Mahurin Honors College Capstone Experience/Thesis Projects


School of Nursing

Document Type



Acne vulgaris is a serious disease that can have serious consequences for the person who has the condition. Acne can occur on the face, chest, back, and among other locations on the body. Its pathogenesis is complex and has many factors. Ahmad (2015), states acne involves abnormal keratinization, hormonal dysfunction and immune hypersensitivity. This condition can range from mild, moderate, or severe. Acne can be debilitating to the person who is struggling with it. Acne can occur at any age, but it is seen more often in adolescents. According to Marron, Tomas-Aragones, and Boira (2013), acne is prevalent in up to 80% of the adolescent population. This occurrence could be explained by the production of androgens during puberty.

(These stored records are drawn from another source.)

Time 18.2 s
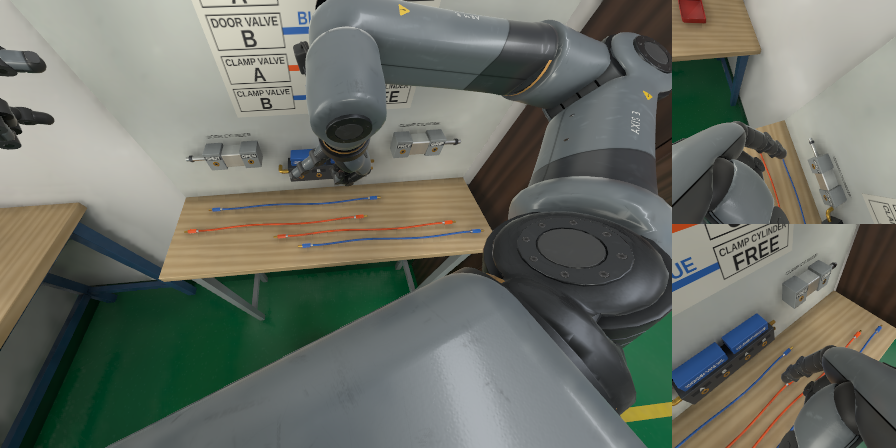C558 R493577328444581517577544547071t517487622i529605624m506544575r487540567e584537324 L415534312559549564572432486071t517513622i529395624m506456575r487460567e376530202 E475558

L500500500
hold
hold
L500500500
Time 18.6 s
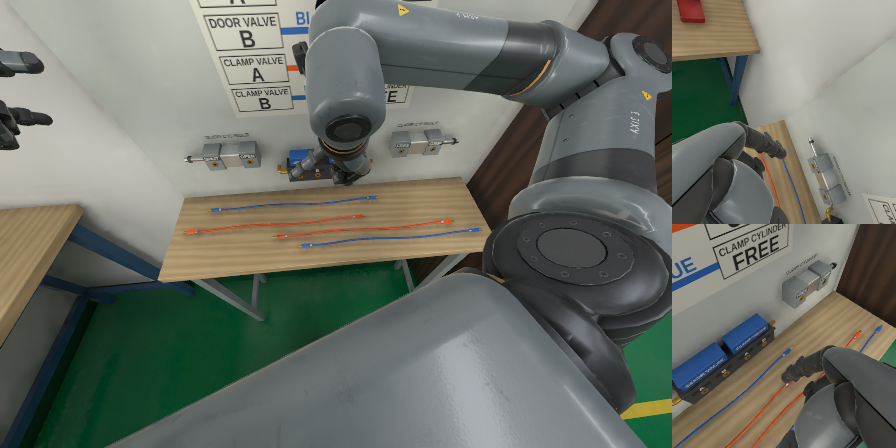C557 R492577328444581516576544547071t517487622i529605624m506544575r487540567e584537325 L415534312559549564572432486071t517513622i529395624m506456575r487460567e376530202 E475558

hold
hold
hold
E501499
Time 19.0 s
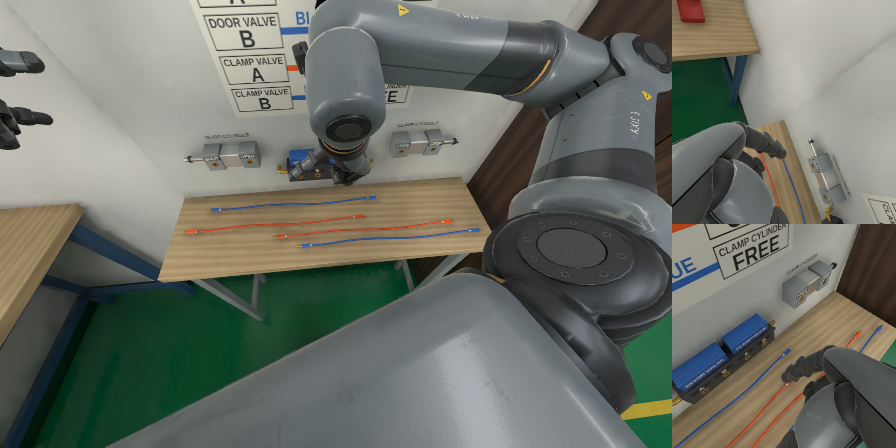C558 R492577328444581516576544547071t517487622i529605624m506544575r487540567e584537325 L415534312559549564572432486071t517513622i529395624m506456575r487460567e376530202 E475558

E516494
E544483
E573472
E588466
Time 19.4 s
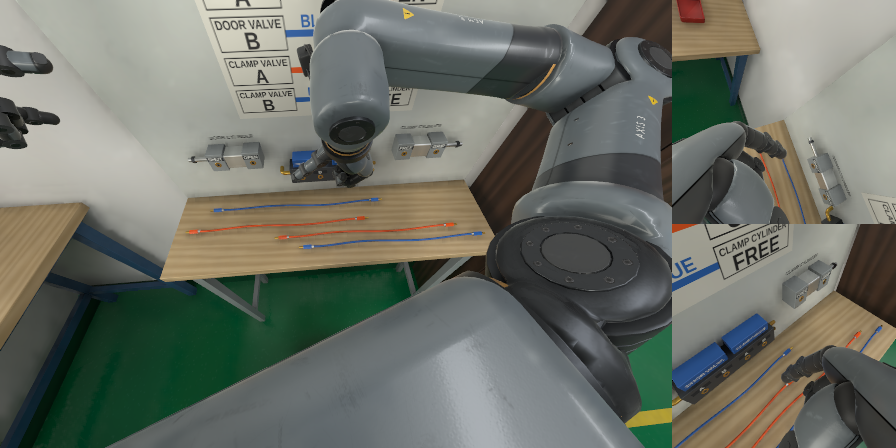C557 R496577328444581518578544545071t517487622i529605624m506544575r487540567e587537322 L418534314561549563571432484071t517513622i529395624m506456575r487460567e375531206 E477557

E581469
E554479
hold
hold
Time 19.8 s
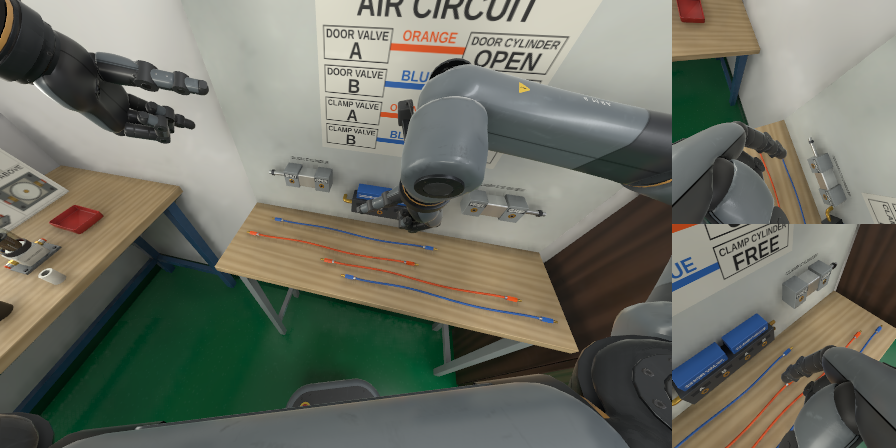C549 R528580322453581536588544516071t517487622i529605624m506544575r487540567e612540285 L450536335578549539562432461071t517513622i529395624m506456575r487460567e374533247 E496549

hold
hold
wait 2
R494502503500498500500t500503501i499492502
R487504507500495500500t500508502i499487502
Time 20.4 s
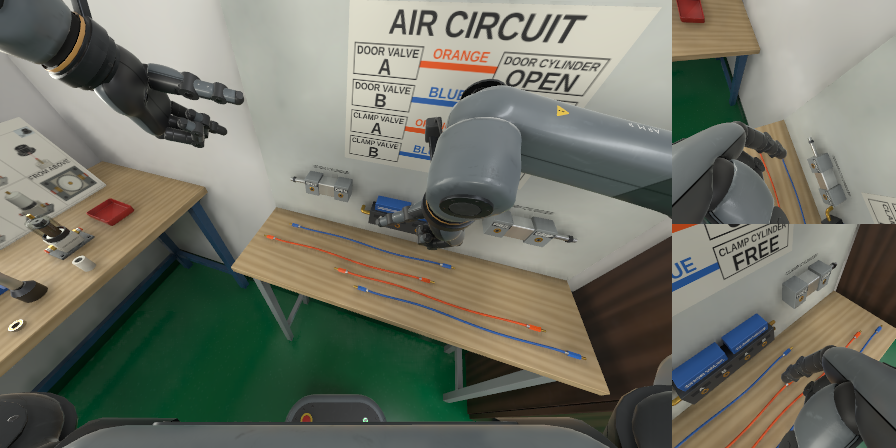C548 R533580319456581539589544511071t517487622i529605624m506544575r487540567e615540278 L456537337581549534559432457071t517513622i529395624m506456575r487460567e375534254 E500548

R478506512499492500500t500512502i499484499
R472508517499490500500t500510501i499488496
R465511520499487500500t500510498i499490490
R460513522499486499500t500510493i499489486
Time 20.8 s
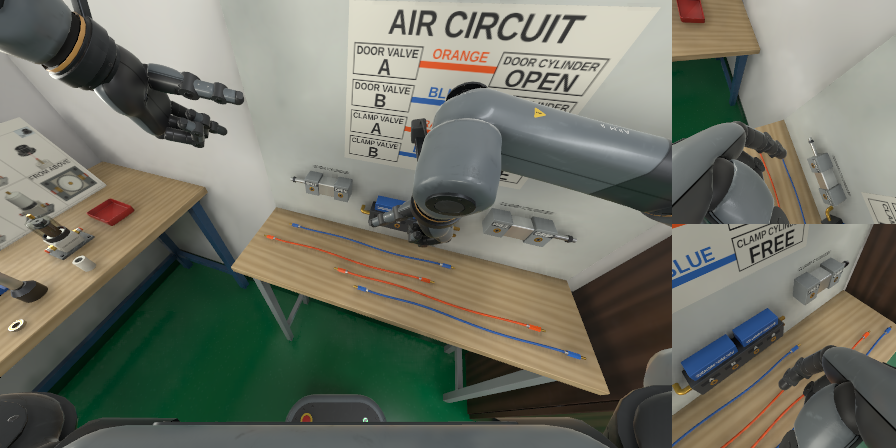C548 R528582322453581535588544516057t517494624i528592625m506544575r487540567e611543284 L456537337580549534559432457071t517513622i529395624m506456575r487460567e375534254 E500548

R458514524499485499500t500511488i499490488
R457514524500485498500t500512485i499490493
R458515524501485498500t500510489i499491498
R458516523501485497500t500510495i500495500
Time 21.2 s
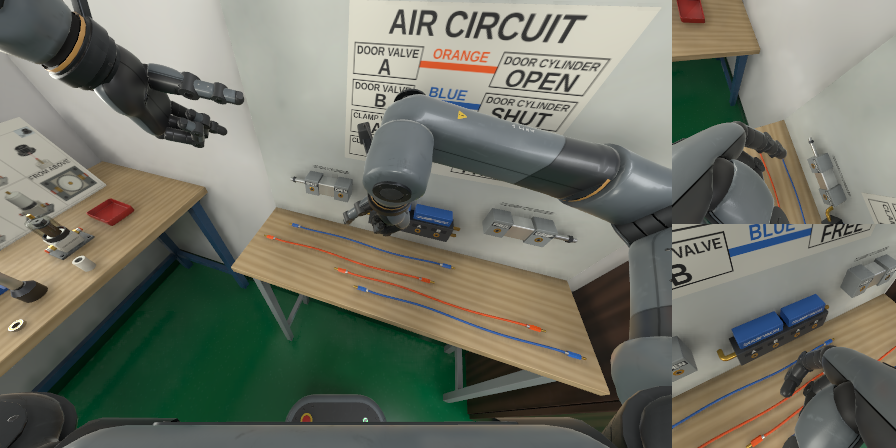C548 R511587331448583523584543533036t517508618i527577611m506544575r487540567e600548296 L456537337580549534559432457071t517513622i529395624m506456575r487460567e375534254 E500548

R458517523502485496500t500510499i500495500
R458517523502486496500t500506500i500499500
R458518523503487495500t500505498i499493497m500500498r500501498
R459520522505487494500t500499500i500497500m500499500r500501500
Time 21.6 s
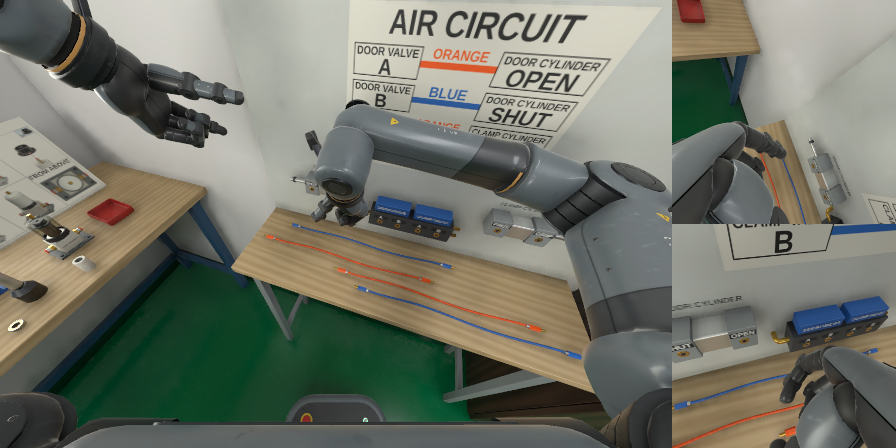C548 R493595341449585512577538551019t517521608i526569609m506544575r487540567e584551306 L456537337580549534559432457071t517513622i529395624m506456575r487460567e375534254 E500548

Acne affects the pilosebaceous unit (PSU) of the skin. During puberty, the cells that line the central canal of the PSU are stimulated by hormones (especially androgens). The cells are activated and proceed to proliferate. This causes a “backup” when the proliferated cells cannot exit the infundibulum of the PSU. Sebum also backups, while hair growth continues. This leads to pressure within the units which decreases the oxygen availability to cells within the unit. With these conditions and the nutrients provided by the sebum, bacteria are able to multiply rapidly. When white blood cells begin to attack the pathogens in the unit, the formation of erythematous pustules form (Lynn, Umari, Dunnick, & Dellavale, 2016).